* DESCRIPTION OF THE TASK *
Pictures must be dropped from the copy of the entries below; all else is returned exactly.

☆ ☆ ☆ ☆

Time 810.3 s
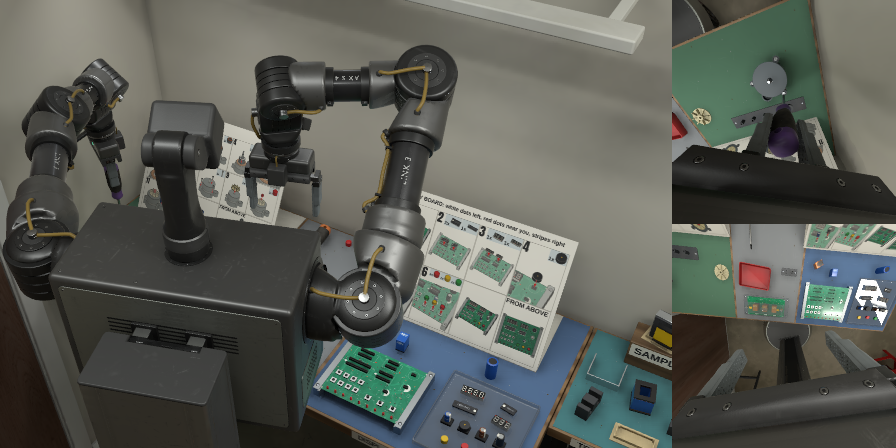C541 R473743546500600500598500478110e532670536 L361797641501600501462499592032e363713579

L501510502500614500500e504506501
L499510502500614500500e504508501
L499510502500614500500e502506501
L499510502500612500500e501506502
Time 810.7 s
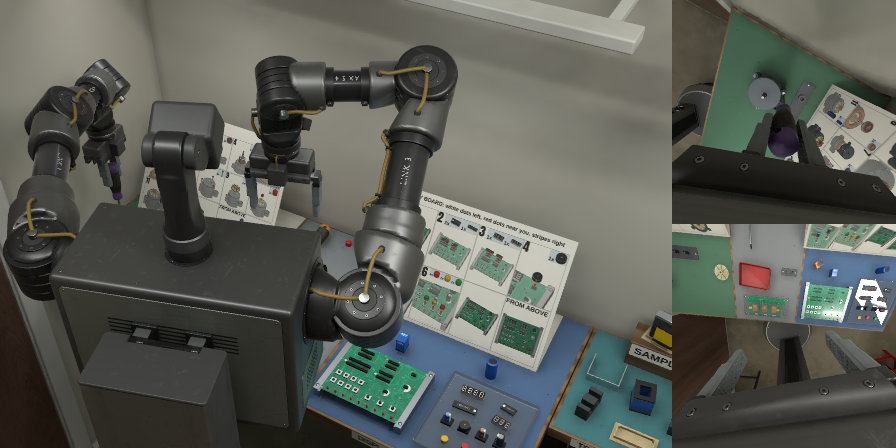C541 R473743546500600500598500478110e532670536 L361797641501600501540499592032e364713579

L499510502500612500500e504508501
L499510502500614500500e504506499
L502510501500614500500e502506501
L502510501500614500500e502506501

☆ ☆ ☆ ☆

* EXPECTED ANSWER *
Time 810.3 s
C541 R473743546500600500598500478110e532670536 L361797641501600501462499592032e363713579

L501510502500614500500e504506501
L499510502500614500500e504508501
L499510502500614500500e502506501
L499510502500612500500e501506502
Time 810.7 s
C541 R473743546500600500598500478110e532670536 L361797641501600501540499592032e364713579

L499510502500612500500e504508501
L499510502500614500500e504506499
L502510501500614500500e502506501
L502510501500614500500e502506501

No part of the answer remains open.